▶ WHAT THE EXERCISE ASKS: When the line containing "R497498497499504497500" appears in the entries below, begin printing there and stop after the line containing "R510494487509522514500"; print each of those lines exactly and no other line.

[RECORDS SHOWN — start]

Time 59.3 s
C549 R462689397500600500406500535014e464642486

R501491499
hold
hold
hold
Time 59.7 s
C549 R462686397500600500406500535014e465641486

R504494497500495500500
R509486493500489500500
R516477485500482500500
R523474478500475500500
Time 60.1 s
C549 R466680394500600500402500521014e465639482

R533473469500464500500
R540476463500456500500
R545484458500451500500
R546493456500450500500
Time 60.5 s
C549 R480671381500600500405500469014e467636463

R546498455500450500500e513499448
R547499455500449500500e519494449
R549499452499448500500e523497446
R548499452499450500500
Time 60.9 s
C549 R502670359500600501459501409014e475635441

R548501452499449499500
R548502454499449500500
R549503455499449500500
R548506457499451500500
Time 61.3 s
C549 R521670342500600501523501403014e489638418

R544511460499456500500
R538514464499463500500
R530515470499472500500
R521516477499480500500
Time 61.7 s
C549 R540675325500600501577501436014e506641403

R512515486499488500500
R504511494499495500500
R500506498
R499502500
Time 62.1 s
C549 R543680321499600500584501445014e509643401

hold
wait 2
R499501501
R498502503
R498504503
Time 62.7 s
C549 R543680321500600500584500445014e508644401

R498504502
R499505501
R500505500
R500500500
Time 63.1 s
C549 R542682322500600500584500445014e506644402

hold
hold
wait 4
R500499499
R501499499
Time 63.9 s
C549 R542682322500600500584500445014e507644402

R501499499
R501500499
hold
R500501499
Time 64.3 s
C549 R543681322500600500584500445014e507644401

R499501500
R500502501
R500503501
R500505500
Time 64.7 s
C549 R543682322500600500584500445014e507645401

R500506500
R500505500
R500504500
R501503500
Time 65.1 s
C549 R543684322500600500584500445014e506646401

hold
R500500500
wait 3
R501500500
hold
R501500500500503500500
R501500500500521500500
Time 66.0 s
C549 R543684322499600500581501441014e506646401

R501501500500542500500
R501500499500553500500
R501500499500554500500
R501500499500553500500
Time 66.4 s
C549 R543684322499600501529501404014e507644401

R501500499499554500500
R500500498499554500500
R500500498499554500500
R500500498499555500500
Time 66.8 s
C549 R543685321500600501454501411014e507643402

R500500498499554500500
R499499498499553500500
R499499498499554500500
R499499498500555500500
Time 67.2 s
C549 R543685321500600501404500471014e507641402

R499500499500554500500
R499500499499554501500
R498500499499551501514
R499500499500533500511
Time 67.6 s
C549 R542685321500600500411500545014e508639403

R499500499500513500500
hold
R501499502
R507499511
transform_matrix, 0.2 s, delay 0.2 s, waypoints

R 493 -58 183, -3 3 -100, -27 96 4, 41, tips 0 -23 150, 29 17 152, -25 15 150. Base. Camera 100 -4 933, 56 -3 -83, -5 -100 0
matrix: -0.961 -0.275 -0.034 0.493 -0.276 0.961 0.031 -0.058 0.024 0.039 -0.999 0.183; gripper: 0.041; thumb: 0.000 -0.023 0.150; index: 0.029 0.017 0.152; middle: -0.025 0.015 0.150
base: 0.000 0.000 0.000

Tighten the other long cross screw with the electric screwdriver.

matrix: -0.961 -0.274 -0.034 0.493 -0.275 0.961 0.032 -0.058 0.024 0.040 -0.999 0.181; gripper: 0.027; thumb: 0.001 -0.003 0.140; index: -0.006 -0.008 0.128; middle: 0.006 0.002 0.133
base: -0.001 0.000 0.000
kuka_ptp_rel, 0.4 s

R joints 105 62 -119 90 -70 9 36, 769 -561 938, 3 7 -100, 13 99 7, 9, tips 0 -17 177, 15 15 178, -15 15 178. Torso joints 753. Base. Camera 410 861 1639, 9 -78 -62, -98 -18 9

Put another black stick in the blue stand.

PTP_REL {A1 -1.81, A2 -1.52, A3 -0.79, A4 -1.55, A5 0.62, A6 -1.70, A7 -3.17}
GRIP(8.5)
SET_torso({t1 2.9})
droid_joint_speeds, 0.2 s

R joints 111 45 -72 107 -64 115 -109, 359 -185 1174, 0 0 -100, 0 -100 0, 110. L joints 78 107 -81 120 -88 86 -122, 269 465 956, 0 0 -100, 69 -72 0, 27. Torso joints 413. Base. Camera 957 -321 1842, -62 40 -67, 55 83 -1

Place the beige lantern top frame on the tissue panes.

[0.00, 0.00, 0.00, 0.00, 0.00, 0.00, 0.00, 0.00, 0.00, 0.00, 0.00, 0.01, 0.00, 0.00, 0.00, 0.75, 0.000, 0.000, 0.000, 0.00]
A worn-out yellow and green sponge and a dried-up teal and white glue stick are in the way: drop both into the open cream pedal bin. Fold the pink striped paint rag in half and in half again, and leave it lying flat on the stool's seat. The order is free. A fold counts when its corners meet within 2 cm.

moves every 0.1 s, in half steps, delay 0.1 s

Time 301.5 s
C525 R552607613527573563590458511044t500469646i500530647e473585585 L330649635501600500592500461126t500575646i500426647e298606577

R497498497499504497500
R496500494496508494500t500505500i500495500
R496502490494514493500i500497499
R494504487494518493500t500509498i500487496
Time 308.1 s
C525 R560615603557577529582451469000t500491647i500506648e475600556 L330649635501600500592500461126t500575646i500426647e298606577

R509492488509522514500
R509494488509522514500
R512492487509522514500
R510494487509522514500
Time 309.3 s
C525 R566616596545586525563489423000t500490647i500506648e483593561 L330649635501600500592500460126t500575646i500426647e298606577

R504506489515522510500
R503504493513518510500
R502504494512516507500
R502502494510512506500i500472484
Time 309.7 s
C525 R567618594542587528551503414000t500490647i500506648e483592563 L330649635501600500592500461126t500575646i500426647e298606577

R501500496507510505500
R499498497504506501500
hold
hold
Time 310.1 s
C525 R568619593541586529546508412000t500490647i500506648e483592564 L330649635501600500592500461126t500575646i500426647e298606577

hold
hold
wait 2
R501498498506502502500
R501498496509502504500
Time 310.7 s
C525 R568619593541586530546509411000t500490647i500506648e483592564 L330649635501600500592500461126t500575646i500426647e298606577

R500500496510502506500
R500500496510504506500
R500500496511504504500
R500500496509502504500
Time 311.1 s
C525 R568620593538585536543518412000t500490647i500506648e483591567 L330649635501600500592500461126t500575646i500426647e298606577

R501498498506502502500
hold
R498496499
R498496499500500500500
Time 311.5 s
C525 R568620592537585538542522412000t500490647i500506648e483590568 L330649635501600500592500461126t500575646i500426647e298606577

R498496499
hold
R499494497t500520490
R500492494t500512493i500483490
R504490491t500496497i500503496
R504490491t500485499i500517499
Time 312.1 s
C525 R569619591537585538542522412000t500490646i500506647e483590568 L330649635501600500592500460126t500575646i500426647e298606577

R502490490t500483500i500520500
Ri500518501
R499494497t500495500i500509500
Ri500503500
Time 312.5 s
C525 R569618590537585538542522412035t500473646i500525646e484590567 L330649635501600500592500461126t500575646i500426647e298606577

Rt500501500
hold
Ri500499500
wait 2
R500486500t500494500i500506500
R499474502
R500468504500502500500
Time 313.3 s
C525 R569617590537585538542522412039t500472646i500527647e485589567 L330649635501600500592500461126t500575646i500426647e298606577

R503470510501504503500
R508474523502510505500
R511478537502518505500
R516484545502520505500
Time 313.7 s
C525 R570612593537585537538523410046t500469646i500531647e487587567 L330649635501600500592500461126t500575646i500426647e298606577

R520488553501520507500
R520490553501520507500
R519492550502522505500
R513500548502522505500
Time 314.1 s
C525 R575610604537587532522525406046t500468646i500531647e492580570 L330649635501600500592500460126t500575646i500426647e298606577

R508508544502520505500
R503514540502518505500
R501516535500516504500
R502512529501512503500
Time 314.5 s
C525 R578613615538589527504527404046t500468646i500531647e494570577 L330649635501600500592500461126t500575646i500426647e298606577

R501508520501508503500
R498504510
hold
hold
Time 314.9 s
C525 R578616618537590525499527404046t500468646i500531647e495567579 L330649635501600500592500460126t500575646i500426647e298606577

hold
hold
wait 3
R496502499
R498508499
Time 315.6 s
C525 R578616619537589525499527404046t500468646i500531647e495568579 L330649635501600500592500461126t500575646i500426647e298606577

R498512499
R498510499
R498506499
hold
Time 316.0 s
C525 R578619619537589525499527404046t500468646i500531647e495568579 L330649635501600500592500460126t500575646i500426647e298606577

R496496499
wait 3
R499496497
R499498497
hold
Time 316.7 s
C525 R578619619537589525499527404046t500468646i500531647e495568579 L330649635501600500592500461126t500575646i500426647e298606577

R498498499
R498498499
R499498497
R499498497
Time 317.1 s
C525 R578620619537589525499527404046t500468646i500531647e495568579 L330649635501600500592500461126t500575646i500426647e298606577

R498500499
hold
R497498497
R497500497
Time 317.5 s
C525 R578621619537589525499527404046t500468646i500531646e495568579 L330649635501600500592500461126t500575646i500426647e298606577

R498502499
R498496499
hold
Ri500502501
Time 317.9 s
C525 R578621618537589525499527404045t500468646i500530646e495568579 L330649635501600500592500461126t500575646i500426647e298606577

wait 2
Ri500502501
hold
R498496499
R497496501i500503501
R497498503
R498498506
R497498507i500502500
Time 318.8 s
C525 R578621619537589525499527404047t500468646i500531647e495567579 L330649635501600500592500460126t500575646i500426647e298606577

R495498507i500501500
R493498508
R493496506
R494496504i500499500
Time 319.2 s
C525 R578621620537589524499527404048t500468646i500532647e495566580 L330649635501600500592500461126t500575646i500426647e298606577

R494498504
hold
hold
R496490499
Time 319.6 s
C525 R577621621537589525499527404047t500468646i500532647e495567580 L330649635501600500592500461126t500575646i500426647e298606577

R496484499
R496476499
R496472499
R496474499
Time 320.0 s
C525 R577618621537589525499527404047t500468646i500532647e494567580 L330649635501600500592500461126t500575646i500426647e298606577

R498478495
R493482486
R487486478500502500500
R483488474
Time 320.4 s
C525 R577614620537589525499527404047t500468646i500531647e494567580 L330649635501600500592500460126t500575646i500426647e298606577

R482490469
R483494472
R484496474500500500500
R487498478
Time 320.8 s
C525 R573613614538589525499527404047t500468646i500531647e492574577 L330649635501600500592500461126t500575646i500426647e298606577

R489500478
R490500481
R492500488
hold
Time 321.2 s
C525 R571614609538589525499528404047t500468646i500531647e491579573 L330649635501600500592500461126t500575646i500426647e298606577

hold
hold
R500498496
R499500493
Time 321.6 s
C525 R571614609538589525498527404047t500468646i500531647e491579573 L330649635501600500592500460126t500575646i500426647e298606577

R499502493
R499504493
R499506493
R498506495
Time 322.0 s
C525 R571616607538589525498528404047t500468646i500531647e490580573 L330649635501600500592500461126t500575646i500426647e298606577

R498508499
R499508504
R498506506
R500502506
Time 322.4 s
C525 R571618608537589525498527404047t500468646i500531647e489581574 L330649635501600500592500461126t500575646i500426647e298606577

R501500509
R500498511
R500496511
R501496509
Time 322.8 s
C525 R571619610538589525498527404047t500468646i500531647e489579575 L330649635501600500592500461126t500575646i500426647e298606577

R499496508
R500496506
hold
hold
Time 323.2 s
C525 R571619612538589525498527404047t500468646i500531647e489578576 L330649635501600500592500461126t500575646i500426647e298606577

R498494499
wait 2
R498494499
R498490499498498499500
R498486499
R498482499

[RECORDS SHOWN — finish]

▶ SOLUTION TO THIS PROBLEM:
R497498497499504497500
R496500494496508494500t500505500i500495500
R496502490494514493500i500497499
R494504487494518493500t500509498i500487496
Time 308.1 s
C525 R560615603557577529582451469000t500491647i500506648e475600556 L330649635501600500592500461126t500575646i500426647e298606577

R509492488509522514500
R509494488509522514500
R512492487509522514500
R510494487509522514500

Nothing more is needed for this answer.